非会員の方も同様にお納めいただき、入会していただきますようお願いいたします。
◆研究発表
1.「韓国語を母語とする日本語学習者の補助動詞テクルの習得
―認知的難易度と母語の影響について―」 【1:30~2:10】
チョナレ(お茶の水女子大学大学院生)
【要旨】
本研究では、韓国の大学で日本語を学んでいる学習者を対象に質問紙調査を実施し、「認知的難易度」と「韓国語に対応するか否か」の要因が補助動詞テクルの各用法の習得にどのように作用しているのかを調査した。
その結果、(1)認知的難易度よりも韓国語に対応するかどうかがテクルの習得により強い影響を及ぼす、(2)韓国語に対応する用法は日本語習熟度が上がるにつれて習得されていくが、その際には認知的に易しいものの習得が早い、(3)韓国語に対応しない用法の中では、日本語と韓国語で概念が類似している用法の習得の方が容易である、(4)韓国語に対応せず類似の用法もないものは、日本語習熟度が上がっても習得が困難であることが明らかになった。
このように、韓国語を母語とし、JFL環境で日本語を学ぶ教室学習者の場合、テクルの習得には、「認知的難易度」より「母語との対応関係」が強く影響することが窺われ、今まで比較的軽視されてきた「母語の影響」により注目し、第二言語の教授の際にも今まで以上に考慮する必要があるということが示唆された。
2.「日本語における文理解時の格標識・語順手がかり使用
ーモンゴル語・中国語モノリンガル日本語学習者を対象にー」 【2:10~2:50】
白春花(はく しゅんか)東京大学総合文化研究科大学院生
【要旨】
本研究は、類型論の視点から、文理解の手がかり使用におけるモノリンガルの学習者の相違を明確にすることを目的とし、モノリンガルの文理解時の格助詞手がかり及び語順手がかり使用を調べた。研究課題は母語が日本語と類型論的に同じ言語のモノリンガルと、類型論的に異なる言語のモノリンガルでは、日本語の文理解において用いる手がかりが異なるかである。14人のモンゴル語日本語学習者(以下MJ)、15人の中国語日本語学習者(以下CJ)を対象に、一つの動詞、二つの名詞からなる単文をSuperLabによる視覚提示を行い、分散分析をかけた結果は以下のようである。
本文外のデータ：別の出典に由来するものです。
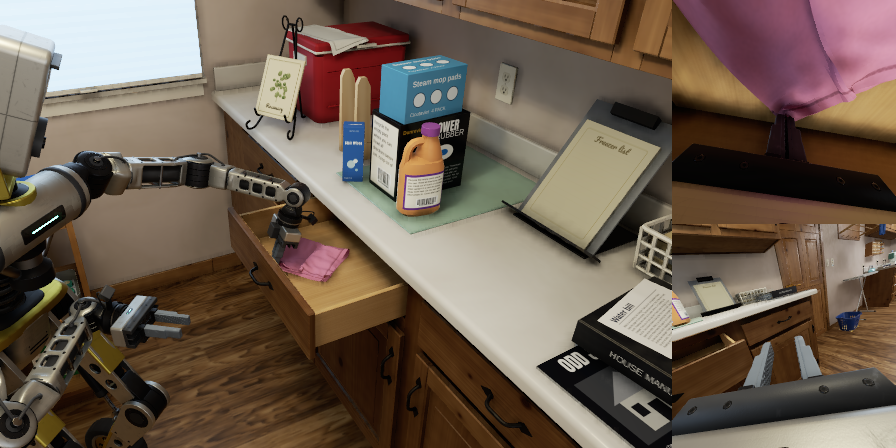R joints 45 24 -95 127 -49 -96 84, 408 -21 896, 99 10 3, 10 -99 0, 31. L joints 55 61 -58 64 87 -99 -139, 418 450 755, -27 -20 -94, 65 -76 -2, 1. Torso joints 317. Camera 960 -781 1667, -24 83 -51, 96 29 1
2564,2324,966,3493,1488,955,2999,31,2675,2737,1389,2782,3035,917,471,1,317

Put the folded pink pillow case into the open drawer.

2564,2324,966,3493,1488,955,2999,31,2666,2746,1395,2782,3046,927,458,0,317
MJはおもに格助詞に頼っていることが分かった。つまり、類型論的に近い、かつ、母語において強い手がかりが目標言語においても強い手がかりになる場合、その手がかりの転移が起こりやすいことが示唆された。そして、CJは格助詞、語順手がかり両方に頼っていることが確認された。これは、学習者は目標言語に有効な手がかりを目標言語のインプットから、その言語に有効な手がかりを自分の心内で創り上げていることを示唆している。
<休憩>
■講演
「良い研究・良い研究発表をするために」【3:00~4:00】
大関 浩美(オオゼキ ヒロミ) 麗澤大学
【要旨】
良い研究発表をするには、まず研究そのものがよくなければならないことはもちろんだが、その上で、その研究の大事な点をしっかりと伝える研究発表にしなければならない。自分の研究について、その研究がなぜ必要なのか、その結果のどこが面白いのか、なぜ重要なのか、これらがきちんと伝わる研究発表にするにはどうしたらいいのだろうか。「良い習得研究」とはどんな研究かということとあわせて考えたい。
ご来場、お待ちしております。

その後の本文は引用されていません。